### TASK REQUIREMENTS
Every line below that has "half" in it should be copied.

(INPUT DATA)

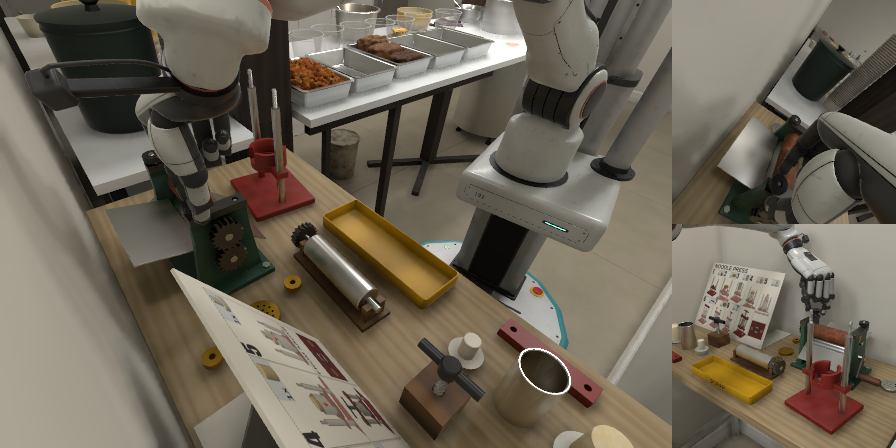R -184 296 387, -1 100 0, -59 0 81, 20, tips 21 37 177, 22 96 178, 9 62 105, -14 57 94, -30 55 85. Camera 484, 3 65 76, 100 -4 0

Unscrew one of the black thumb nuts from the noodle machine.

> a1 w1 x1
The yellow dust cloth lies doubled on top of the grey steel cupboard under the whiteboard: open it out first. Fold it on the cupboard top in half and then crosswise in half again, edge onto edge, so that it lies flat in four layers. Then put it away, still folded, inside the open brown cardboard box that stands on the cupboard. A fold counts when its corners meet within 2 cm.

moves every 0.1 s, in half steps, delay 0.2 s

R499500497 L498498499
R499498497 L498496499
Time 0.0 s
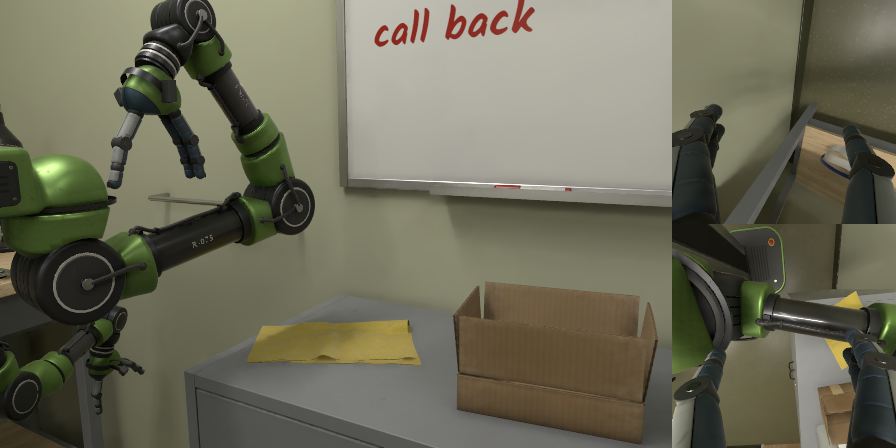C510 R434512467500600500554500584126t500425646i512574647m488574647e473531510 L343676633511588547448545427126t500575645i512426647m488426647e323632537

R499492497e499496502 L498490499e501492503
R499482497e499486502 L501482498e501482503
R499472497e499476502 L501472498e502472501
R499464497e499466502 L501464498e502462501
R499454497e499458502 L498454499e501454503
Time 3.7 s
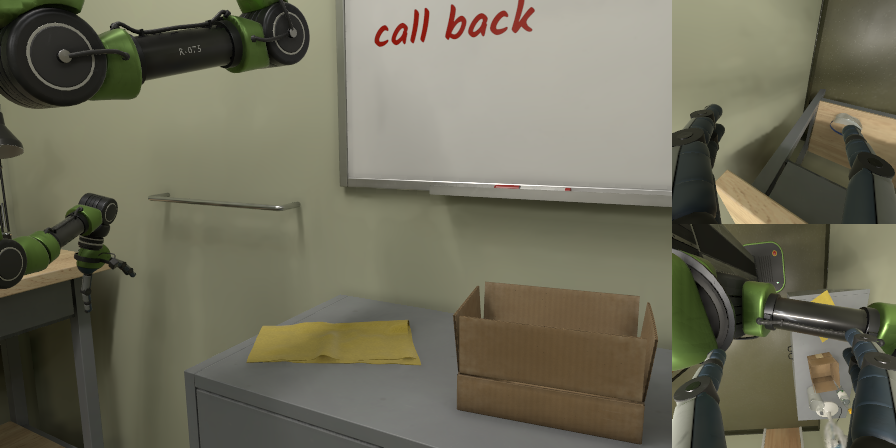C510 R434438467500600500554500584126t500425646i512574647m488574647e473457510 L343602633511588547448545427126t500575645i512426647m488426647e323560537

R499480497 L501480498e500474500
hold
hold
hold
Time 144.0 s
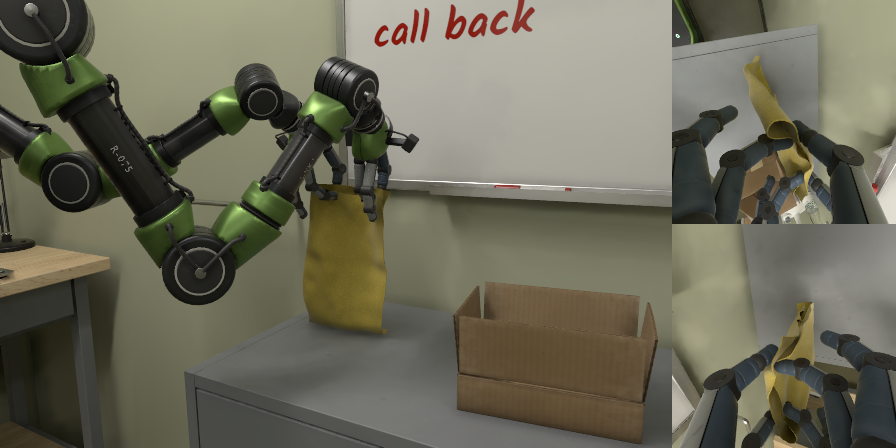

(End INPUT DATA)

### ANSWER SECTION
The yellow dust cloth lies doubled on top of the grey steel cupboard under the whiteboard: open it out first. Fold it on the cupboard top in half and then crosswise in half again, edge onto edge, so that it lies flat in four layers. Then put it away, still folded, inside the open brown cardboard box that stands on the cupboard. A fold counts when its corners meet within 2 cm.
moves every 0.1 s, in half steps, delay 0.2 s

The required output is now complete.